Baca berita tanpa iklan. Gabung Kompas.com+

Mungkinkah Manusia dan Primata Menjalin Persahabatan yang Tulus?

Kompas.com - 05/12/2017, 20:45 WIB
Gloria Setyvani Putri

Penulis


KOMPAS.com - Belakangan beredar video bocah laki-laki yang berusia sekitar satu tahun asal India Tenggara akrab dengan kelompok monyet.

Dalam video tersebut, bocah ini terlihat sangat nyaman dikelilingi beberapa monyet abu-abu (Semnopithecus).

Tidak ada ketakutan saat dia duduk dikelilingi para monyet, bermain petak umpet di dalam rumah, bahkan anak ini berani memegang ekor monyet.

Acap kali, monyet-monyet itu melompati anak ini. Monyet yang juga disebut monyet hanoman ini memang memiliki populasi tinggi di India.

Dalam pemberitaan media lokal, hubungan bocah laki-laki dengan para monyet itu digambarkan sebagai persahabatan luar biasa.

Selain bocah asal India, hubungan akrab manusia dan monyet sudah beberapa kali ditemukan.

Dari beberapa peristiwa itu, banyak orang mempercayai bahwa primata dapat membantu manusia jika dibutuhkan.

Baca Juga: Berduka, Monyet Jambul Makan Mayat Anaknya Sendiri

Apakah sains membenarkan pandangan ini?

Para ilmuwan membenarkan bahwa primata merupakan saudara jauh manusia. Tapi di sisi lain para ilmuwan juga menyangsikan monyet juga melihat hal yang sama pada manusia.

"Kenyataannya adalah hewan-hewan ini sangat oportunistik," kata Luisa Arnedo, periset senior National Geographic Society, yang mendapat gelar PhD untuk primata, dikutip dari National Geographic, Senin (4/12/2017).

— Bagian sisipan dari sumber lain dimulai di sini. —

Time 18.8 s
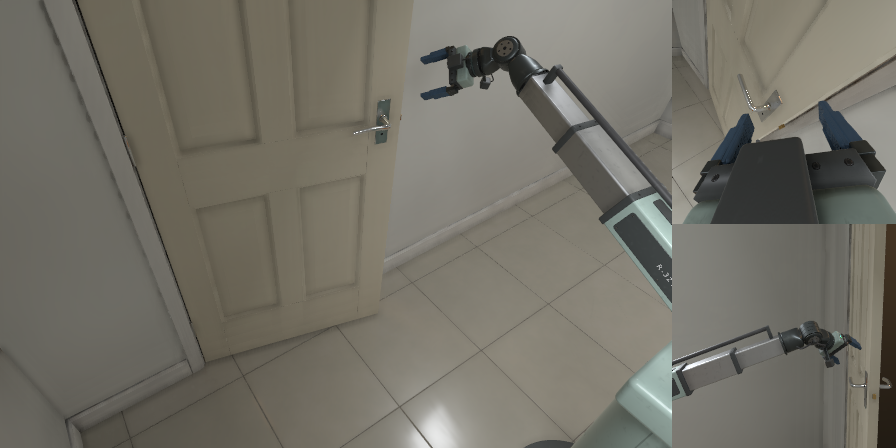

Manusia yang membawa makanan seperti yang terlihat di dalam video sering didekati monyet. Hal ini menjadi salah satu alasan hubungan aneh ini.

Arnedo menjelaskan, jenis monyet lama cenderung memiliki sifat sosial. Mereka hidup berkelompok dengan 15 orang. Sudah biasa bagi para primata untuk saling berempati di dalam kelompok.

"Persahabatan dan kolaborasi sangat penting untuk bertahan di dalam kelompok," jelasnya.

Sementara itu, Augustin Fuentes, antropolog dari Universitas Notre Dame mengatakan, primata bukanlah tipe satwa yang dapat merawat anak manusia.

Memang, ada beberapa kera dewasa yang mengadopsi bayi kera, tapi kemungkinannya kecil untuk mereka merawat spesies berbeda seperti manusia.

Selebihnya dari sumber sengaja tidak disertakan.